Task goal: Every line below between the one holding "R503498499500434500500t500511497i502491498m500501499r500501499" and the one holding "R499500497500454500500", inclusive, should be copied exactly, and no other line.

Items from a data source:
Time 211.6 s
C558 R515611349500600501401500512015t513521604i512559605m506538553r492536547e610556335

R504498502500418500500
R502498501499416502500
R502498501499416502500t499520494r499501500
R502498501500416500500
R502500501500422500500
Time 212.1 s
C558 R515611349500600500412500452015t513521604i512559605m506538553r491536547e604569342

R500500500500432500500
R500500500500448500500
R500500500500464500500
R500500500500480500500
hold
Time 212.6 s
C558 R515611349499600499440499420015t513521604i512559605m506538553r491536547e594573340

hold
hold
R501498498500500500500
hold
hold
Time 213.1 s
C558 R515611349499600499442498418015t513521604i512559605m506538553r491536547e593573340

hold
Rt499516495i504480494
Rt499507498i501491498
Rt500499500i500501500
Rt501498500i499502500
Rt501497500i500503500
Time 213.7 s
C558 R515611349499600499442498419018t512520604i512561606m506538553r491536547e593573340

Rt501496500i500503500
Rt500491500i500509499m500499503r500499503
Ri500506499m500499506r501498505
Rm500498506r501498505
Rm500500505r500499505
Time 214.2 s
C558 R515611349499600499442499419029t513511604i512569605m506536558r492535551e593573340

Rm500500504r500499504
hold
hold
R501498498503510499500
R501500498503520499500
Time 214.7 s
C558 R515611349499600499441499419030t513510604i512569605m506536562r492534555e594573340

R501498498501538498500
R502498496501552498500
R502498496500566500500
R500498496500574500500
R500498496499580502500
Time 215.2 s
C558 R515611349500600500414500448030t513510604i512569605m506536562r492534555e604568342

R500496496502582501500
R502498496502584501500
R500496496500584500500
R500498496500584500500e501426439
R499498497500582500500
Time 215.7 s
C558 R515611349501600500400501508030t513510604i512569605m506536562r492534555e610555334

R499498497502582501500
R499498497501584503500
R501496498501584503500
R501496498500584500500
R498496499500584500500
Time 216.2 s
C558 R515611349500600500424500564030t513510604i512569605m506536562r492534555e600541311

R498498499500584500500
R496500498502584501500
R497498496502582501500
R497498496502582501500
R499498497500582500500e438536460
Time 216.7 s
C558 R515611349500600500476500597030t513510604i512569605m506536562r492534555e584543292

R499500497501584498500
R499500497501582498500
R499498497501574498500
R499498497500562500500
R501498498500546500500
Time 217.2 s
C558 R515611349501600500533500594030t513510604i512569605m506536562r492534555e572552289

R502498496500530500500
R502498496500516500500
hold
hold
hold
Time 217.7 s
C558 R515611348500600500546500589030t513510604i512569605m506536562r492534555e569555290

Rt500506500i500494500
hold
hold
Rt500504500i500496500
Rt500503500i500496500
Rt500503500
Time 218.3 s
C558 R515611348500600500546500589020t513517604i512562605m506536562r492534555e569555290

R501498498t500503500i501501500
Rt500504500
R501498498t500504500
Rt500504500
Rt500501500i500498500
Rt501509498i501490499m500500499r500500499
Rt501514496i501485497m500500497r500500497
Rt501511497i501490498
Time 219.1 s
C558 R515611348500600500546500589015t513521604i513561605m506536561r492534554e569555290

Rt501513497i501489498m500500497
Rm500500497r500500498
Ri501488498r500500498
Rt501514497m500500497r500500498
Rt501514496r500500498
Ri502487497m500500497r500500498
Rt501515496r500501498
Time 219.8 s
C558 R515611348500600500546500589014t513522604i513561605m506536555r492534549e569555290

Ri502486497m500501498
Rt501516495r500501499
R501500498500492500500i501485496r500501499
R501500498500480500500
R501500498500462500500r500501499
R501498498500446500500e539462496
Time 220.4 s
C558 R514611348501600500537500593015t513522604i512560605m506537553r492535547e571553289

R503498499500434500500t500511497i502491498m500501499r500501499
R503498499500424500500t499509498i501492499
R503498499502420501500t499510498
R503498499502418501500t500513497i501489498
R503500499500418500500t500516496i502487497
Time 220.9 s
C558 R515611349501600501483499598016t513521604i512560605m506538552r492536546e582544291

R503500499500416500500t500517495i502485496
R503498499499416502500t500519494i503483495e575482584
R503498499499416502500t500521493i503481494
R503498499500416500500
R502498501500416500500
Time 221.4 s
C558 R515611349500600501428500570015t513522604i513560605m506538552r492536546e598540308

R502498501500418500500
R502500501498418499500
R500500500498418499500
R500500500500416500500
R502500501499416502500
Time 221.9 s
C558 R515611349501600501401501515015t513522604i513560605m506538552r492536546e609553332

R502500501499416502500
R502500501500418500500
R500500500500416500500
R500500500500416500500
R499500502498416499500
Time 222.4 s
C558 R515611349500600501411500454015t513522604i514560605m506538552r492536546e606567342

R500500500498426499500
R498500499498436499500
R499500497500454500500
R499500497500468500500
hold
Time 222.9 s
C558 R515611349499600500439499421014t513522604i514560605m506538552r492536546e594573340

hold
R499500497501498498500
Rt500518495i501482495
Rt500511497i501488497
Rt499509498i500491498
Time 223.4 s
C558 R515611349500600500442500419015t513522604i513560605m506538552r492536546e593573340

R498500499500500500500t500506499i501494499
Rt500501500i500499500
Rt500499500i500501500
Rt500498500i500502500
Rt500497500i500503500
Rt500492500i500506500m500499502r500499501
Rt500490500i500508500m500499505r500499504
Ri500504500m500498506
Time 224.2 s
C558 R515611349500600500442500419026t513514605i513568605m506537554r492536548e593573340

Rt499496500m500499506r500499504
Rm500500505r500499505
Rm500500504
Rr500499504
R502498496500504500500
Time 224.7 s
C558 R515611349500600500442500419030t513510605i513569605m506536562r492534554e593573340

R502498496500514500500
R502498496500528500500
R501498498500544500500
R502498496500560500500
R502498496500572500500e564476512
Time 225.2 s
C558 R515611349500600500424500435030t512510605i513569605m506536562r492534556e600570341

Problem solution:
R503498499500434500500t500511497i502491498m500501499r500501499
R503498499500424500500t499509498i501492499
R503498499502420501500t499510498
R503498499502418501500t500513497i501489498
R503500499500418500500t500516496i502487497
Time 220.9 s
C558 R515611349501600501483499598016t513521604i512560605m506538552r492536546e582544291

R503500499500416500500t500517495i502485496
R503498499499416502500t500519494i503483495e575482584
R503498499499416502500t500521493i503481494
R503498499500416500500
R502498501500416500500
Time 221.4 s
C558 R515611349500600501428500570015t513522604i513560605m506538552r492536546e598540308

R502498501500418500500
R502500501498418499500
R500500500498418499500
R500500500500416500500
R502500501499416502500
Time 221.9 s
C558 R515611349501600501401501515015t513522604i513560605m506538552r492536546e609553332

R502500501499416502500
R502500501500418500500
R500500500500416500500
R500500500500416500500
R499500502498416499500
Time 222.4 s
C558 R515611349500600501411500454015t513522604i514560605m506538552r492536546e606567342

R500500500498426499500
R498500499498436499500
R499500497500454500500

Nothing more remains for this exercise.